One of president Tilda Swinton’s jury of nine artists that will decide who wins the Golden Star for the best films in Competition at the Marrakech International Film Festival is Australian director and screenwriter David Michôd (Animal Kingdom, The Rover, The King). Cédric Succivalli managed to get him away from his jury duties for a brief interview about his experience at the festival so far, about finding a directorial voice, and about how being taken by surprise when watching movies surpasses analyzing film through a directorial lens.
CS: Can you give me your impression of ‘jury duty’. I’m not going to go into specifics or ask you what your favorite film is, but we are about halfway through, having seen 6 out of 14 films. What is your impression as a director of the line-up that you are being offered and given the chance to, not judge because I hate the word, but to…
DM: Scrutinize! It’s a very interesting experience. I love the fact that the competition, which is another word I don’t like, at this festival is for first and second films. Because it means for me that what I’m looking for is a voice, a directorial voice, that may not be fully formed yet but is still distinctive, and is a voice that I want to hear again. Films are such strange creatures, made by lots of different people, and sometimes they can feel very polished but still be lacking that voice, that substance that makes me want to go to the movies. So I’m actually very much enjoying watching movies in a search for that voice.
CS: Without getting into specifics, have you found one already?
DM: What’s interesting about all of the ones we have seen so far is that they all have a voice. The challenge for us will be finding that one voice that we want to support.
CS: Talking about directorial voice, when you watch a movie are you able to completely separate yourself from being a director and be a ‘normal’ viewer, or are you always dissecting what you are watching?
DM: I have no way of divorcing my experience from everything I know about and have learned about filmmaking. So I’m looking at everything. But what I have found over the years is that if a movie is truly emotionally engaging it can cut through all of that. Because I find that my favorite cinema experiences are the ones that take me by surprise. So when I’m looking at the way shots are composed, actors are directed, scenes are cut, if something feels very fresh it has a way of subverting all of that, collapsing it all and making me feel like a kid again, discovering cinema for the first time.

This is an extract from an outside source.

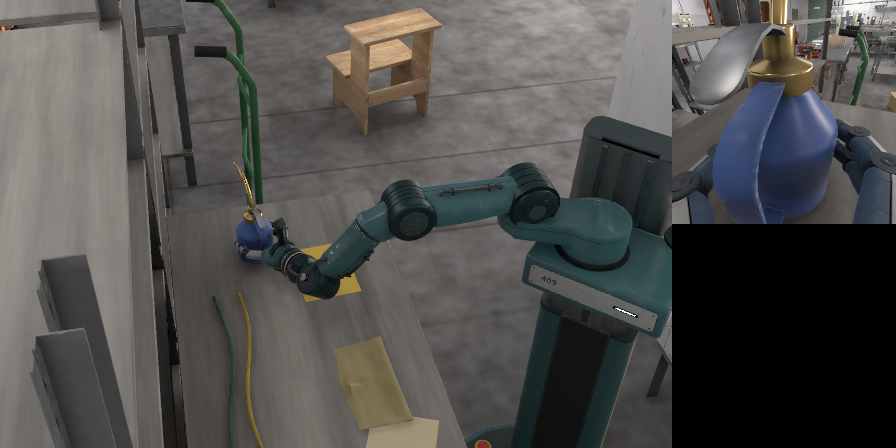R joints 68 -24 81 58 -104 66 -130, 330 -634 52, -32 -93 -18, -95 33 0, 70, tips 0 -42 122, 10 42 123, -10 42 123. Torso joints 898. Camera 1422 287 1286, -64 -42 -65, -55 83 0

CS: Considering the kind of cinema that you have done so far, there is a spectacular range of genres that you have already tackled. Is the idea of theme central for you, or is it just an excuse to express yourself?
DM: For me, I have become aware of the fact that my films have recurring thematic threads, but I have never set out to impose those themes on the films. I found them retrospectively. Which is interesting to me, because it means my films are expressions of me in some way, even if I’m not wholly aware of it myself.
CS: Let’s talk for a bit about your new film, The King. It’s a film that starts in a direction that it then abandons. So when you say you like to be taken by surprise, that is exactly what happens with that film, because we expect it to be one of those costume dramas and war films, but in fact it’s a film about broken masculinity and broken pride. Of course it’s Shakespearean, but it’s also done in a way that has you completely subvert the genre. That is also due, I feel, to how your direction of actors is very modern, as remote as possible from regular costume dramas. Are you trying to push them to this modernity?
DM: Yeah, but… I think one of the main things that makes The King feel modern is how young it is, which I really liked exploiting. Because it felt historically authentic to have young characters. And I’m not just talking about Timothée Chalamet or Lily-Rose, but also Ben Mendelsohn or Joel Edgerton, playing characters that we would normally associate with old actors. These are people living in a time where you would normally be dead by the time you were 50. But I also didn’t set out to make specific political statements about today, yet it’s unavoidable. The only reason to even attempt to tackle a reworking of Shakespeare would be to filter it through what my political and emotional concerns are now. Which is actually what Shakespeare was doing, because he was writing about events that were a couple of hundred years old, filtering it through his Elizabethan lens.